I am a pixie. All I need is wings.

I contemplate jumping off my mountaintop, falling unto the rocks below. Splat. No wings here. Just another broken vet offing herself, a grim post-war statistic: a little chit-mark in the right column instead of the left.

Suicide, while classic, would be dishonorable. I do not fear death but my honor is all I have left. I don’t have my body. I don’t have my wisdom. I don’t have my spouses. I gave my virtue to the Empress. All I have left is my damn honor, my warped sense of personal justice tied up with my duties as an Investigator.

I take a deep breath, and now feel the cold rain on my face as I look down at the rain-soaked forest landscape and realize I am feeling sorry for myself.

Well I have a cure for that. If my spouses won’t tend to my needs, I will seek intimacy elsewhere. I sub-vocalize to my Investigator PDA.

—Arune?

A pause. I sigh. Pause is bad. Arune is my old warship.

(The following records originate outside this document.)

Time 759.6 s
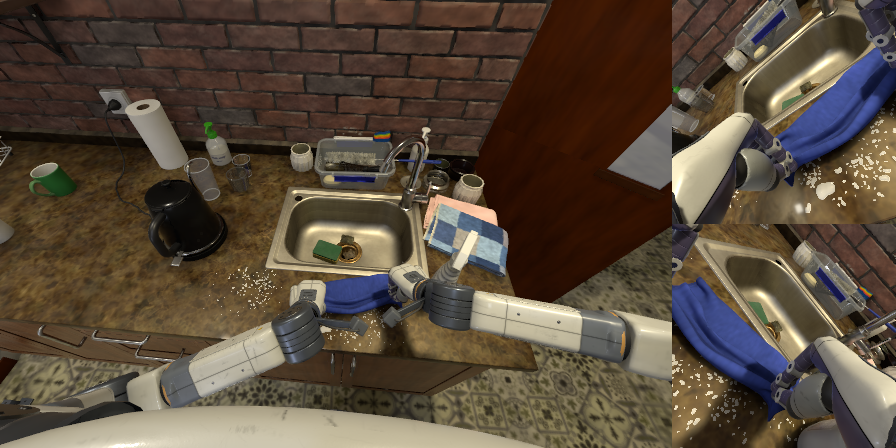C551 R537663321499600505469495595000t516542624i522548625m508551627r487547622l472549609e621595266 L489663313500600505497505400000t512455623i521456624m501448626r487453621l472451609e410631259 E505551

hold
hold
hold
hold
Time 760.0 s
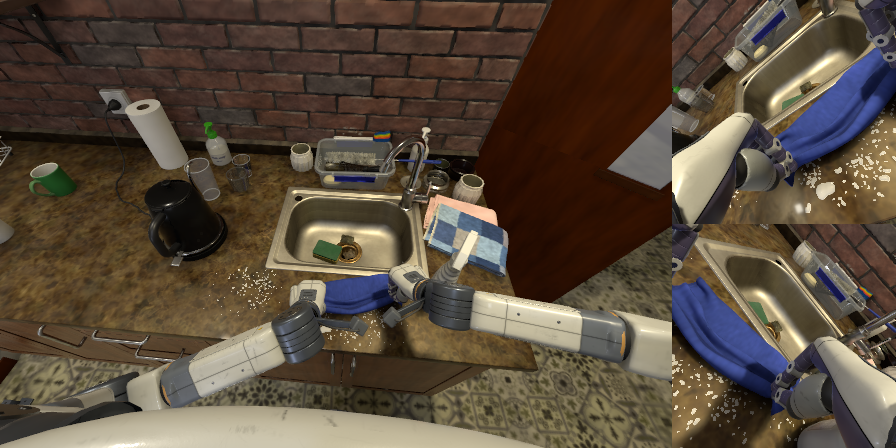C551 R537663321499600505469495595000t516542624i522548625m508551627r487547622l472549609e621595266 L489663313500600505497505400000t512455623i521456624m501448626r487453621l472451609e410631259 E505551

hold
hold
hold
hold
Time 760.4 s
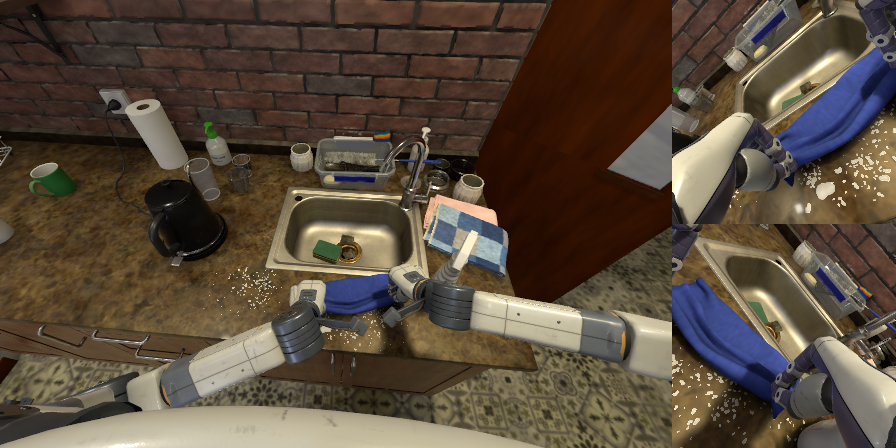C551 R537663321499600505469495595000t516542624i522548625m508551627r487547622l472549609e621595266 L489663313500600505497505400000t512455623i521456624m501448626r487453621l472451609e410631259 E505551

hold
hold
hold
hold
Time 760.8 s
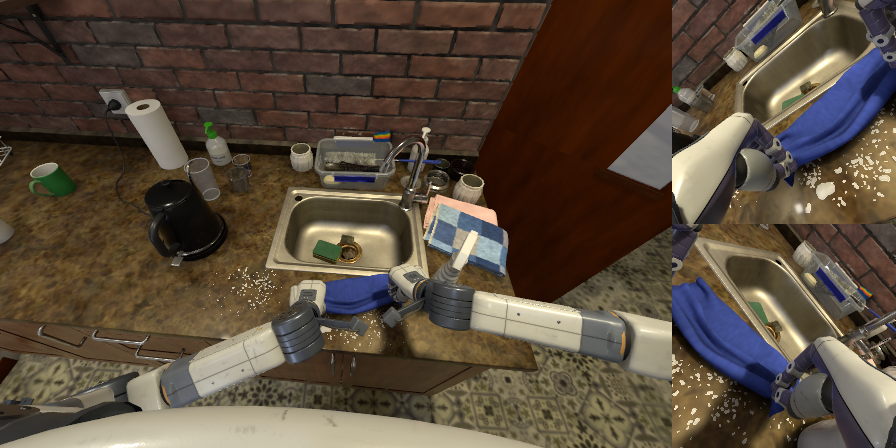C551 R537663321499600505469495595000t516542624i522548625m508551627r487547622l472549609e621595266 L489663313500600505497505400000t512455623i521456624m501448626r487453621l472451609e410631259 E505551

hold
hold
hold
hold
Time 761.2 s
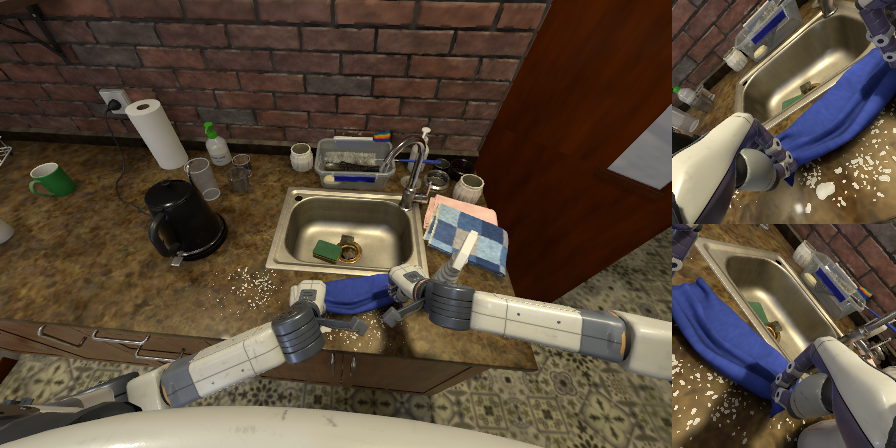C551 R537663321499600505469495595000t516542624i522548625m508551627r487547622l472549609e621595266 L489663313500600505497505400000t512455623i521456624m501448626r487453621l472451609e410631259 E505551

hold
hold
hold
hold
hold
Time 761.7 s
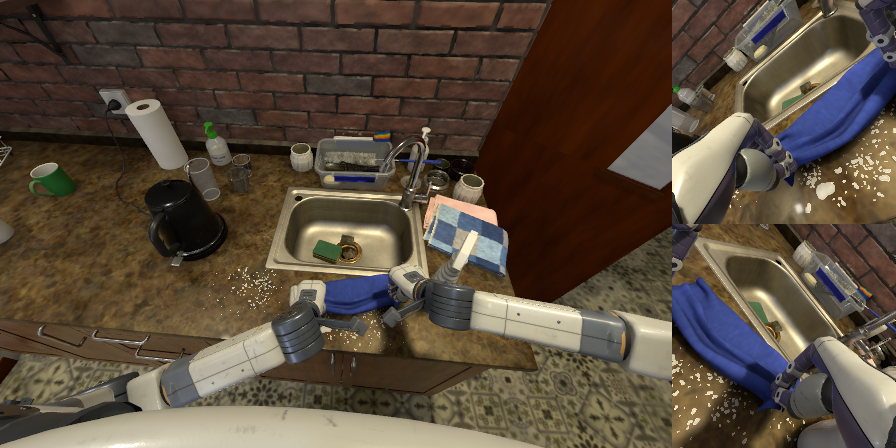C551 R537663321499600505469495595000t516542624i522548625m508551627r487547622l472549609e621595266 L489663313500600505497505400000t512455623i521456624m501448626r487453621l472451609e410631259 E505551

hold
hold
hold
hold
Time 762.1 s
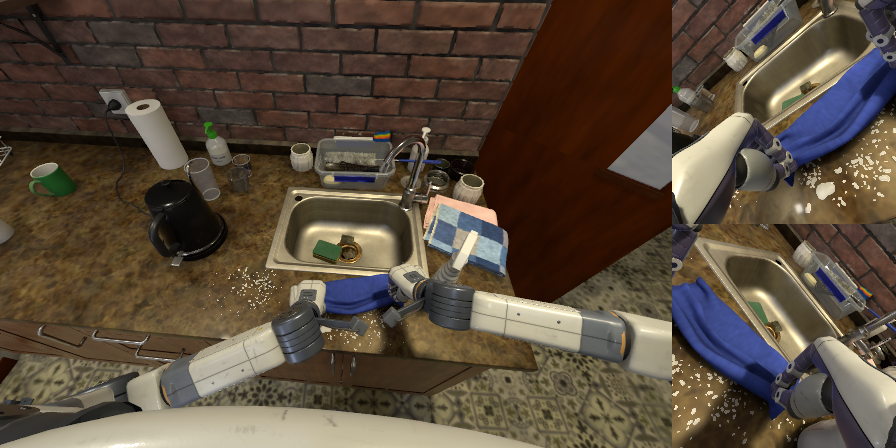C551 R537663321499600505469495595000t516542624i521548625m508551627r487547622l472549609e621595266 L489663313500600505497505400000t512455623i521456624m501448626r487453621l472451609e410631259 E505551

The only reason he would not respond instantly is if he was out of range.

—Sorry Lexus, I’m on the moon with Tiff and Britt. Back in three days.

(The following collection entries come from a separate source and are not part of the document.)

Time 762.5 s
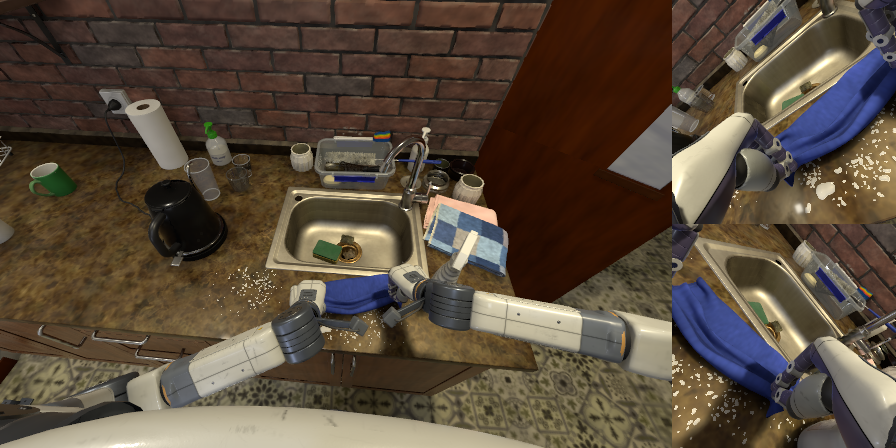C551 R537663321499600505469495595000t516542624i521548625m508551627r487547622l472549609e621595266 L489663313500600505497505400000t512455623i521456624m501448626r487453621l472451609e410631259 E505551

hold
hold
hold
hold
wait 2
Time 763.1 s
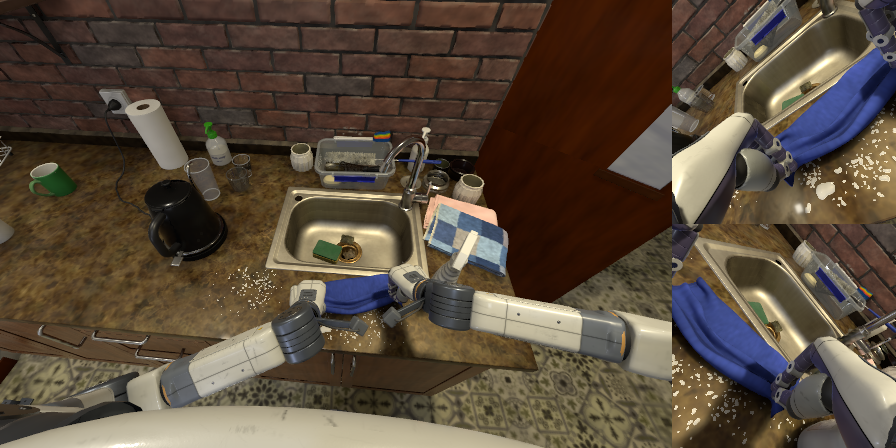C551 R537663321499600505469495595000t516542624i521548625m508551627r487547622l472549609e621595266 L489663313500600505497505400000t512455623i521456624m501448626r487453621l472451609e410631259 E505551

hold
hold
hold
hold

—Okay. I love you; call me when you get back.

Arune and Britt, two of my current lovers, while Tiff is a potential lover. Just like that, my list of lovers for the evening snipped short.

I am in desperation territory because the rocks at the bottom of Mt. Si are now calling to me.

—Empress, my love?

A pause. Oh no, please no.

—Lexus, my darling, my Concubine, my Princess. I have taken a trip to the moon. Be back soon.

The moon. What the fuck? Why would the military, and the Empress, go to the moon? Logically, it makes sense, the part about being together. Britt is a Military Police Lieutenant, Arune is a warship, and Tiff is his pilot. So yeah, the four have met before and I am sure they will meet again. But the moon? All that’s on the moon is some launchers and dusty old nano-factories that nobody wants to turn on, and some privately funded research bases.

I mentally shrug. I made the conscious decision to disengage myself from the Military. I don’t need to know, so nobody tells me what is going on. And when it comes down to it, I don’t want to know.

Now I am in trouble. My fellow Investigators, of course, would always tend to me, if I asked. Scott and I have never made love, but the unspoken opportunity is there. But Scott is in Portland on a sudden assignment.

Ivan is downstairs sleeping. He is exhausted from completing four insurance dictated autopsies. He didn’t even leave his office, crashing on the couch. Ivan is not a young man. To wake him up with my need to be touched and kissed would be very selfish.

And that leaves my boss, Bambi. My relationship with her is complicated. On one hand, she is like the daughter I never had, and my best friend in the entire world. On the other, I find her attractive.

Bambi is not into women. I could seduce her, but that would make me the Shit of the Century. I refuse to burn my friendship and my career to satisfy my lustful desires.

Look at me—I am all grown up. A giggle escapes from my lips.

I am at the end of my rope.

Well, when the going gets tough, the tough go on a snorf binge. Snorf will let me turn the insidious compulsion that owns me into a manageable burn.

As long as I don’t die from an overdose.